Saturday, April 18, 2009

Pictures of Clear Creek


I borrowed my mom's camera and got a few shots of Clear Creek when I went out hiking this afternoon after work. I won't post too many, but I wanted to share what I get to experience ANY DAY I LIKE, because I am SO LUCKY to live here.

Above is Clear Creek itself, taken from the little bridge next to the parking lot. A lot of people just come here to let their kids play in the creek and have a picnic lunch nearby.

I stopped here because I saw the hugest king snake I've ever seen in my whole life, but sadly I couldn't get a picture of it before it slithered away. I would swear it was four feet long, but let's assume I was overestimating due to its being moving and me being shocked at the size of a snake the length of oh, I don't know, a VW Beetle, and we'll say it was maybe three feet long. Anyway, I took a picture of the slope I'd just struggled up, but I don't think you can really tell how steep it was. It was darn steep, believe me. And I wasn't even at the top of the ridge at that point. I only had to rest once on the way up, although I do admit I was puffing like a steam engine.

And here's six people on horses. I am very jealous of these people, whoever they are. This picture was taken at the top of the ridge, on a track used by rangers, which is why it looks more like a wagon track than a trail.

After that, I started down the White Pine trail, which I typically refer to as the Squashed Frog trail since the first time I hiked it, I almost stepped in a very large, very dead frog. That sort of thing stays with you. White Pine trail comes down off the ridge on its other side, then loops around and meets Clear Creek again, whereupon it turns into Lower Clear Creek Trail. It gets greener and greener as it goes along, with wild oats and periwinkle blooming by the sides of the trail.

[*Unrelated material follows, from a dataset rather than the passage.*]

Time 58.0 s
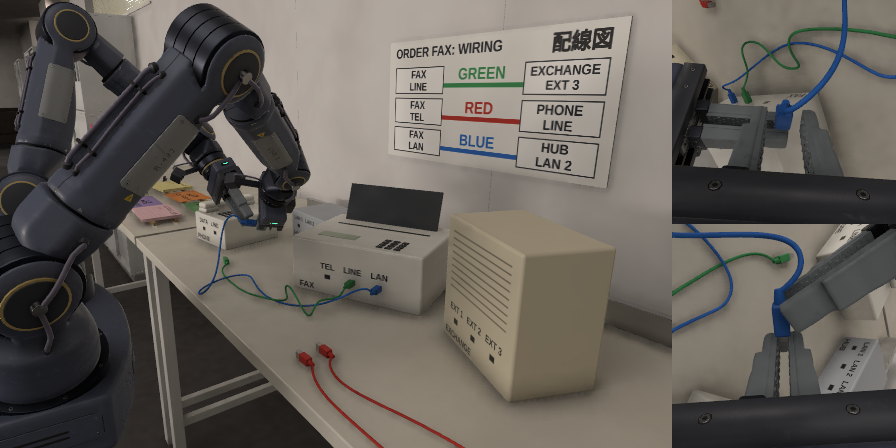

I think the road to Rivendell looks sort of like this.

9 comments:

Jameson T. Caine said...

Wow. That's absolutely beautiful. Now I am even more jealous. I'd have to drive a half hour at the very least to find some place to hike.

K.C. Shaw said...

I'm really lucky to live here, seriously. You can always come visit. :)

The Margin Wight said...

If you have not yet read it, you should take a look at Annie Dillard's Pilgrim at Tinker Creek. One of the best books written, says I.

Aaron Polson said...

Mr. Caine is jealous? I have to drive for hours for something like that. I love the land around here, I really do, but it isn't the best for woodsy hiking. Most of our trees are gnarly redbuds, stumpy cottonwoods, and brownish "evergreens".

Sigh.

K.C. Shaw said...

MW--Oh, Pilgrim at Tinker's Creek is one of my mom's favorite books! I know I've read it, but I think it's been at least a decade. I'll borrow Mom's copy and reread it. Thanks for the suggestion! :)

Aaron--I don't know, cottonwoods sound exotic to me because we don't have them here (I think). Of course, you can come visit too! Bring a cottonwood sapling for my garden. :)

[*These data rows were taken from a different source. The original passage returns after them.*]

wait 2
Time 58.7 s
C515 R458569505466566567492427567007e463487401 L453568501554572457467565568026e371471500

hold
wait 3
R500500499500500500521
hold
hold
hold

Catherine J Gardner said...

Gorgeous pictures.

I have to admit though, I'm more of a 'is there a cafe and a coffee shop around the corner' girl.

Kevin 251 said...

Great photos, Kat -- and it's nice to see this area you've written about so often. Makes me want to start walking more, now that it's finally warming up around here...

Jamie Eyberg said...

Very nice pics. Looks like the timber preserve across the road from my house, only taller and with bigger snakes. We do have lots of horse riders around here though.

K.C. Shaw said...

Cate--The cafes and coffee shops are actually a half hour drive from where I live (mostly). I like them too. :)

Kevin--Oh, you ought to! Spring is perfect for getting out and roaming around lookin' at stuff.

Jamie--I bet you've got snakes just as big, you've just never seen them. (Although this snake I saw must have been, oh, fifteen feet long.)